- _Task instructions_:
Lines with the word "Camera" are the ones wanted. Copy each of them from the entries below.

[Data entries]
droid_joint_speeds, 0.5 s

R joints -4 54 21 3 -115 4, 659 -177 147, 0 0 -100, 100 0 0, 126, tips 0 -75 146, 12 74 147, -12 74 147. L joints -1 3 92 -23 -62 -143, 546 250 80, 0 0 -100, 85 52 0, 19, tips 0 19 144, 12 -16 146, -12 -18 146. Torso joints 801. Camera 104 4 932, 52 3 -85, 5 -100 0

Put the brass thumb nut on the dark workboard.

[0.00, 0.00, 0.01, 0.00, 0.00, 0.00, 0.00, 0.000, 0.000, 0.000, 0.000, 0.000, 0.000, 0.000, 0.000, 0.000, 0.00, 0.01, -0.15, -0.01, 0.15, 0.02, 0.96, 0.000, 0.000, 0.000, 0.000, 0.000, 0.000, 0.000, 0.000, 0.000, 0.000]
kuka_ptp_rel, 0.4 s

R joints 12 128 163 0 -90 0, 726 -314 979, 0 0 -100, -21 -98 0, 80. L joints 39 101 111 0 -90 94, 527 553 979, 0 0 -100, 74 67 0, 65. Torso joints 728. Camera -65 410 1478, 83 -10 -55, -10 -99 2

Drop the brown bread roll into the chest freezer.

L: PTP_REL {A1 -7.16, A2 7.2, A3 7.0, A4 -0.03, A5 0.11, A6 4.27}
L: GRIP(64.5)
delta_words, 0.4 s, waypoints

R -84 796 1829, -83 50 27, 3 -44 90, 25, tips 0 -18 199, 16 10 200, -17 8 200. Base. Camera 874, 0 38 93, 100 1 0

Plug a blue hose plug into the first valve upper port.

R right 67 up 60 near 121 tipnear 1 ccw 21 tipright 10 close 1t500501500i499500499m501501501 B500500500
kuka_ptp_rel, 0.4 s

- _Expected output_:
R joints -4 54 21 3 -115 4, 659 -177 147, 0 0 -100, 100 0 0, 126, tips 0 -75 146, 12 74 147, -12 74 147. L joints -1 3 92 -23 -62 -143, 546 250 80, 0 0 -100, 85 52 0, 19, tips 0 19 144, 12 -16 146, -12 -18 146. Torso joints 801. Camera 104 4 932, 52 3 -85, 5 -100 0
R joints 12 128 163 0 -90 0, 726 -314 979, 0 0 -100, -21 -98 0, 80. L joints 39 101 111 0 -90 94, 527 553 979, 0 0 -100, 74 67 0, 65. Torso joints 728. Camera -65 410 1478, 83 -10 -55, -10 -99 2
R -84 796 1829, -83 50 27, 3 -44 90, 25, tips 0 -18 199, 16 10 200, -17 8 200. Base. Camera 874, 0 38 93, 100 1 0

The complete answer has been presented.